But, he uses a couple of clunky While() loops to get the keys and name the columns. So, I’ll take as the winner a combination of @Craige_Hales' and @joseph_morgan's solutions:
// Revised
list = {
["key9" => "k9r1", "key2" => "k2r1"],
["key2" => "k2r2", "key1" => "k1r2", "key3" => "k3r2"],
["key1" => "k1r3", "key2" => "k2r3", "key4" => "k4r3"],
["key2" => "k2r4", "key1" => "k1r4", "key7" => "k7r4"]
};
 
unique=list[1];
i=1;
j(nitems(list),1,unique<<insert(list[i++]));

dt = New Table( "challenge" );

colnames=unique<<get keys;

dt<<addmultiplecolumns("key",nitems(colnames),character);

for(i=1, i<=ncol(dt), i++,
column(dt,i)<< set name(colnames[i])
);


dt<<addrows(nitems(list));
 
foreachrow(
       i = row();
       dt[i,list[i]<<getkeys] = list[i]<<getvalues;
);
If the J() function – and its implicit loop – makes it more difficult for you to read, @joseph_morgan points out that it could be replaced with a  For() loop.
for( i=2,i<=nitems(list),i++, unique<<insert(list[i]));
This was really instructive for me to study each solution and see a number of tricks here that I may be able to use later. Take some time and do the same for yourself.
Like any language, there are lots of ways to accomplish the same thing. Each has its advantages. The trick is to know them and apply them where they are most advantageous.
Last Modified: Jun 16, 2017 1:29 PM
Comments
Phil_Brown
Super User (Alumni)

Very interesting! If I may offer yet another approach, similar to Brady's but slightly different.

 

list = {
["key9" => "k9r1", "key2" => "k2r1"], 
["key2" => "k2r2", "key1" => "k1r2", "key3" => "k3r2"], 
["key1" => "k1r3", "key2" => "k2r3", "key4" => "k4r3"], 
["key2" => "k2r4", "key1" => "k1r4", "key7" => "k7r4"]
}; 


newdt = New Table();
cols ={};
For( i = 1, i <= N Items( list ), i++,
	newdt << addRows( 1 );
	cKey = list[i] << first;
	While( !Is Empty( cKey ),
		If( !Contains(cols, cKey),
			newdt << newColumn( cKey, Character );
			InsertInto( cols, cKey);
		);
		Column( cKey )[i] = list[i][ckey];
		cKey = list[i] << next( cKey );
	);
);

newdt << deleteColumns( 1 );
newdt << reOrderByName;

 

Jeff_Perkinson
Community Manager

Nice @Phil_Brown!

 

I like the use of the <<First and <<Next() to iterate through the associative arrays.

 

Another one of those tricks I forget to remember. 

Phil_Brown
Super User (Alumni)

I also like the fact that you don't need to know how many elements there are. The While( IsEmpty(...) ) allows the array length to be dynamic.

nathan-clark
Level VI

Wow, @Jeff_Perkinson and @Phil_Brown, I came looking for some general stuff on indexing through associative arrays and I got so much more!

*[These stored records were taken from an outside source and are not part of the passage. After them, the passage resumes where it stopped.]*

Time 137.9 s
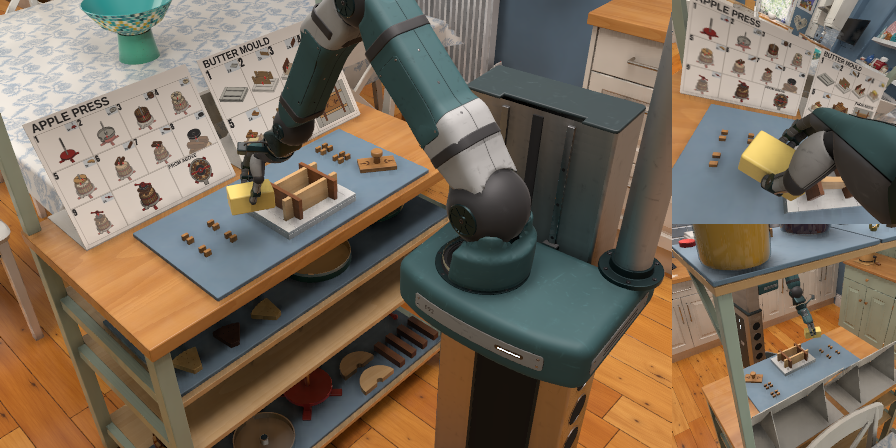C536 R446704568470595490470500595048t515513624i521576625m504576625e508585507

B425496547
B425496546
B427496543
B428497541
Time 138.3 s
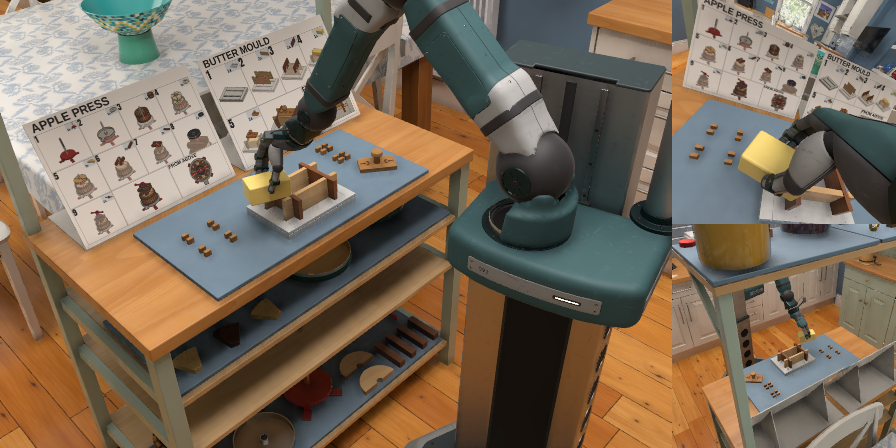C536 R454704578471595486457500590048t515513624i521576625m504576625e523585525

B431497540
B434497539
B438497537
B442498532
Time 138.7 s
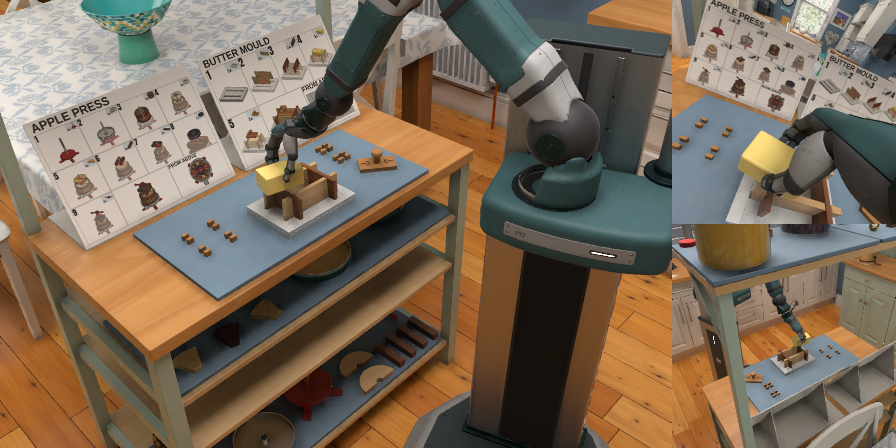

As a recent convert to associative arrays (so many nested lists in my past :-/ ) I'm trying to use them more often and there must be at least 4 separate ideas in this thread alone I can merge into various sets of my code!

 

Thanks for posting this :)

BioData41
Level II

I ran into a few issues with the recommended approach in the original post, related to this loop where values get inserted to table for each row:

 

foreachrow(
       i = row();
       dt[i,list[i]<<getkeys] = list[i]<<getvalues;
);

 

  1. This throws as soon as a missing value (or absence of a key) is encountered in one of the associative arrays (rows).  
  2. Only adds string (character) data to the table columns.  Any data in the source that is numeric will just be ignored, resulting in empty columns where values are numeric.  
  3. The column types are left as character and are not coerced to numeric if entirely numeric data is encountered.  

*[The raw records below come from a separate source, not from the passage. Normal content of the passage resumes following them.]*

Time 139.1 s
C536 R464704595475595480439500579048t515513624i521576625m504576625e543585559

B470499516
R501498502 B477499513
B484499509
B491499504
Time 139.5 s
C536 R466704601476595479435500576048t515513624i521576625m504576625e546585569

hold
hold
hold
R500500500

I ended up with the following, which seems to address these issues:

 

aaListToDataTable = function ({aaList}, {Default Local}, 
	unique=aaList[1];
	for (i=1, i<=nitems(aaList), i++, 
		unique<<insert(aaList[i]);
	);
	colnames=unique<<get keys;
	
	dt = New Table( "challenge" );
	dt<<addmultiplecolumns("key",nitems(colnames),character);
	for(i=1, i<=ncol(dt), i++,
		column(dt,i)<< set name(colnames[i])
	);

	dt<<addrows(nitems(aaList));
	
	for(i=1, i<=nitems(aaList), i++, 
		for(j=1, j<=nitems(colnames), j++, 
			if (! Is Missing (aaList[i][colnames[j]]), 
				column(dt, colnames[j])[i] = aaList[i][colnames[j]];
			);
		);
	);
	
	return (dt);
	
);

Didn't test this for performance on particularly large data sets.  

 

Jbritsch04
Level I

Hi there. I was reading through this and it feels more complicated than it needs to be. I was able to get the solution below working, pretty minimal amount of code and it can probably be decreased a bit further with more effort.

 

//perc_array is my associative array. it has two levels if you want to call them that.  the first is a text string, the second is numeric;

perc_array= [1 => "Sum(Qty 1kHz)", 2 => "Sum(Qty 1KHZ_LT50)", 3 => "Sum(Qty 50Hz_High)", 4 => "Sum(Qty 50Hz_Low)", 5 => "Sum(Qty DC)", 6 => "Sum(Qty ERROR)", 7 => "Sum(Qty GA1GA2)", 8 => "Sum(Qty Idd)", 9 => "Sum(Qty Idd_Low)", 10 => "Sum(Qty THD)", "Sum(Qty 1kHz)" => 0.00202316156420758, "Sum(Qty 1KHZ_LT50)" => 0.000757081600136874, "Sum(Qty 50Hz_High)" => 0.0176374349048836, "Sum(Qty 50Hz_Low)" => 0.00692494412780564, "Sum(Qty DC)" => 0.00482906851160752, "Sum(Qty ERROR)" => 0.00296416694290878, "Sum(Qty GA1GA2)" => 0.124725985649668, "Sum(Qty Idd)" => 0.00232257236652159, "Sum(Qty Idd_Low)" => 0.000327213233957462, "Sum(Qty THD)" => 0.000032079728819359];

//the denominator below is how many "columns" of keys you have or how many levels; ncheck=n items(perc_Array())/2;

//xx is the variable I use to know how many "rows" i have in the associative array; dt_sort=new table("SortFT", Add Rows( xx-1 ), New Column( "Label", Character), New Column( "%", Numeric, Format("Percent",2)); ); for(i=1, i<=ncheck, i++, dt_sort:Label[i]=perc_array[i]; dt_sort:Name("%")[i]=perc_array[dt_sort:Label[i]];
);

Jake